Use the same Rust harness from [README.md](README.md), replacing only the SQL string.
## 1. Warm Up: Dot Product
Two vectors. One scalar answer.
```sql
SELECT vector_dot(
make_vector([3.0, 4.0], 2),
make_vector([4.0, 0.0], 2)
) AS dot
```
Expected result:
```text
dot = 12.0
```
## 2. Unit-Normalize An Embedding
Normalize a vector and confirm its length is `1`.
```sql
SELECT vector_l2_norm(
vector_normalize(make_vector([3.0, 4.0], 2))
) AS unit_norm
```
Expected result:
```text
unit_norm = 1.0
```
## 3. Compare Two Embeddings
Cosine similarity and cosine distance are row-wise embedding primitives.
```sql
SELECT
vector_cosine_similarity(
make_vector([1.0, 0.0, 0.0], 3),
make_vector([0.0, 1.0, 0.0], 3)
) AS similarity,
vector_cosine_distance(
make_vector([1.0, 0.0, 0.0], 3),
make_vector([0.0, 1.0, 0.0], 3)
) AS distance
```
Expected result:
```text
similarity = 0.0
distance = 1.0
```
## 4. Matrix Times Vector
Take a small dense matrix and multiply it by a vector.
```sql
SELECT matrix_matvec(
make_matrix([2.0, 0.0, 0.0, 1.0], 2, 2),
make_vector([4.0, 3.0], 2)
) AS product
```
Expected result:
```text
product = [8.0, 3.0]
```
## 5. Determinant In One Line
```sql
SELECT matrix_determinant(
make_matrix([9.0, 0.0, 0.0, 4.0], 2, 2)
) AS det
```
Expected result:
```text
det = 36.0
```
## 6. Peek Inside QR
Some UDFs return structs.
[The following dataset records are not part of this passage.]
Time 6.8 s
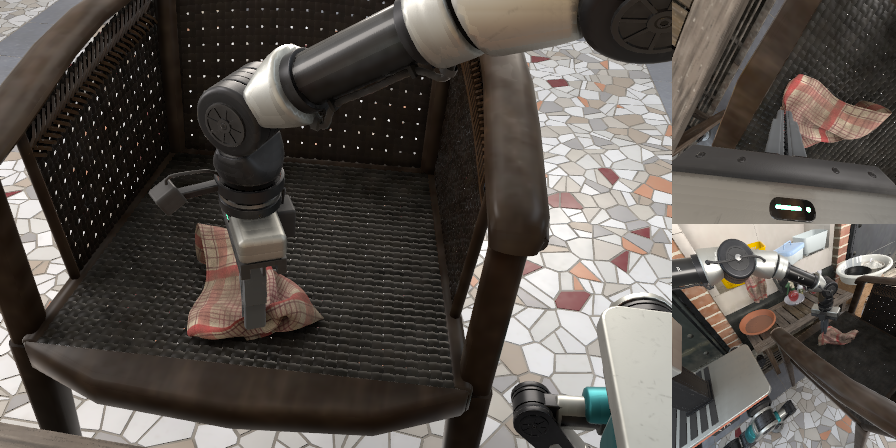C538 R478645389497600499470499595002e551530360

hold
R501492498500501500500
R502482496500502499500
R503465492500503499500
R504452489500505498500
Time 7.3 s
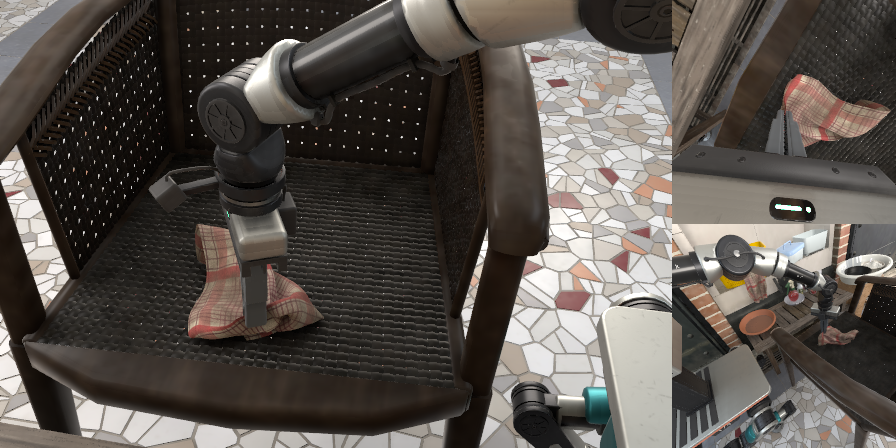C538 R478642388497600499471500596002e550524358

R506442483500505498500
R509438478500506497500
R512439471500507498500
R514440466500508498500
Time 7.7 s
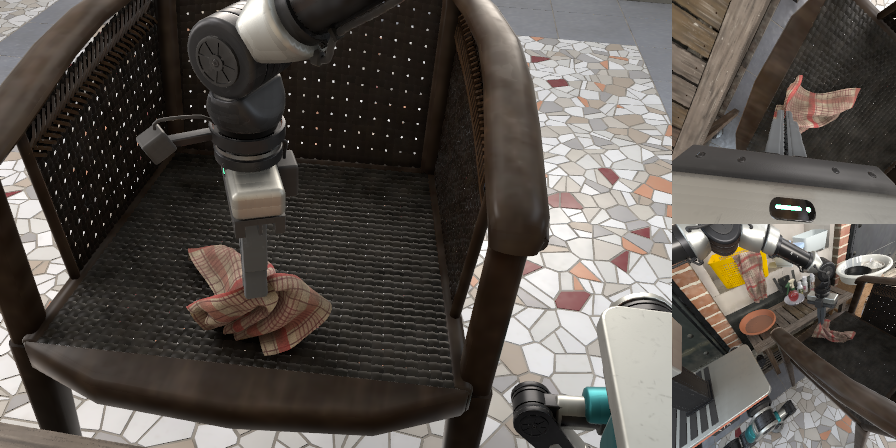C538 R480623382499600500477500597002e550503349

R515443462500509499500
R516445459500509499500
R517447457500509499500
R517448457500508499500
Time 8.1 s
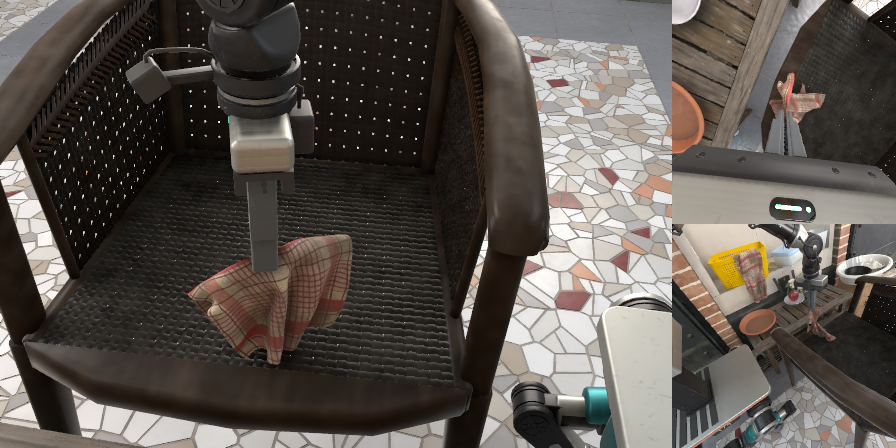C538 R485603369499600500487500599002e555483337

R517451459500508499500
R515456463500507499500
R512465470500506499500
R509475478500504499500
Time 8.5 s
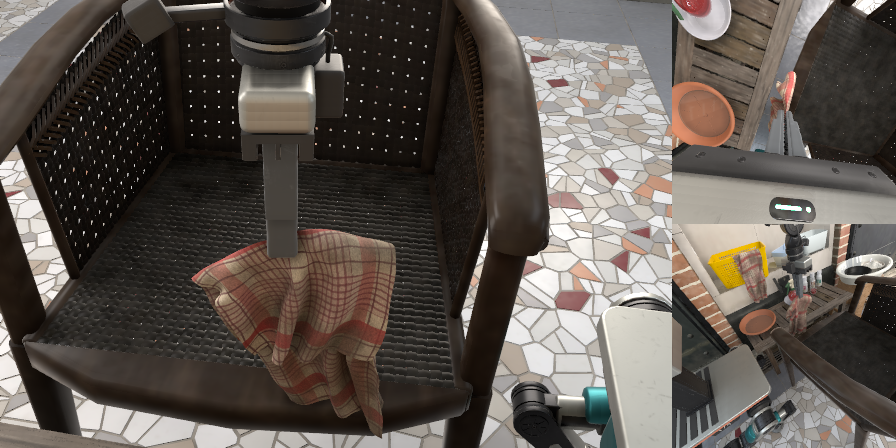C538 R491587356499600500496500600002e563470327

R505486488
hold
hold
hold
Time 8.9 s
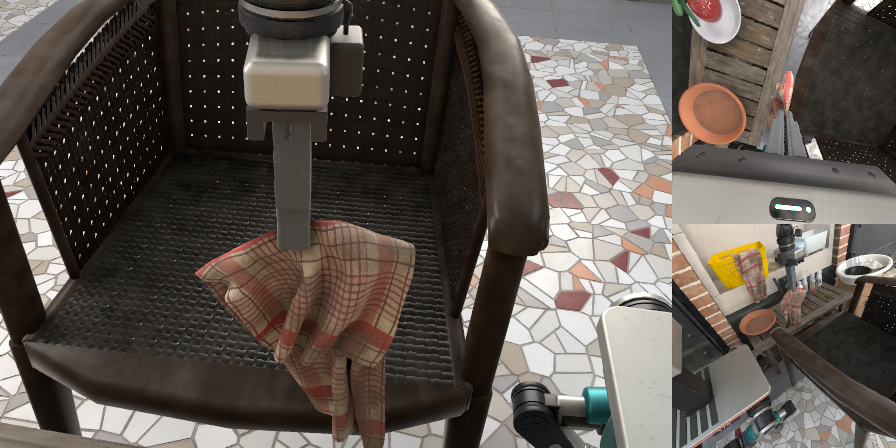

This one gives `q`, `r`, and `rank`.
```sql
SELECT qr.rank
FROM (
SELECT matrix_qr(
make_matrix([1.0, 2.0, 3.0, 4.0], 2, 2)
) AS qr
) AS t
```
Expected result:
```text
rank = 2
```
## 7. Sparse Matrix Times Dense Vector
Build a CSR sparse batch from parts and multiply it by a dense vector.
```sql
SELECT sparse_matvec(
make_csr_matrix_batch(
[[2, 3]],
[[0, 2, 3]],
[[0, 2, 1]],
[[1.0, 2.0, 3.0]]
),
make_variable_tensor([[1.0, 2.0, 3.0]], [[3]], 1)
) AS result
```
Expected result:
```text
result = [7.0, 6.0]
```
## 8. Tensor Reduction
Reduce across the last axis.
```sql
SELECT tensor_sum_last_axis(
make_tensor([1.0, 2.0, 3.0, 4.0], 2, 2)
) AS reduced
```
Expected result:
```text
reduced = [3.0, 7.0]
```
## 9. Tensor Axis Shuffle
Permute a `2 x 3` tensor into a `3 x 2` tensor.
```sql
SELECT tensor_permute_axes(
make_tensor([1.0, 2.0, 3.0, 4.0, 5.0, 6.0], 2, 3),
1,
0
) AS permuted
```
Expected result:
```text
permuted = [[1.0, 4.0], [2.0, 5.0], [3.0, 6.0]]
```
## 10. Tiny PCA Workflow
Fit PCA, then use the returned struct.
```sql
SELECT
pca.explained_variance_ratio AS explained,
matrix_pca_transform(matrix, pca) AS scores
FROM (
SELECT
make_matrix([1.0, 2.0, 3.0, 4.0, 5.0, 6.0], 3, 2) AS matrix,
matrix_pca(make_matrix([1.0, 2.0, 3.0, 4.0, 5.0, 6.0], 3, 2)) AS pca
) AS t
```
This is a good first example of the “struct-returning UDF plus follow-on UDF” style in the
catalog.
## Direct Arrow Inputs
If your upstream source already produces the right Arrow contract, constructors are not required.
Examples:
- Dense vectors: `FixedSizeList<Float32|Float64>(D)` can go straight into `vector_dot`,
`vector_l2_norm`, `vector_cosine_similarity`, and `vector_normalize`.
- Dense matrices and fixed-shape tensors: `arrow.fixed_shape_tensor` can go straight into matrix
and tensor UDFs.
- Variable-shape tensors: `arrow.variable_shape_tensor` can go straight into the variable tensor
UDF family.
- Sparse batches: `ndarrow.csr_matrix_batch` can go straight into `sparse_matvec`,
`sparse_matmat_dense`, `sparse_matmat_sparse`, `sparse_transpose`, and `sparse_lu_solve`.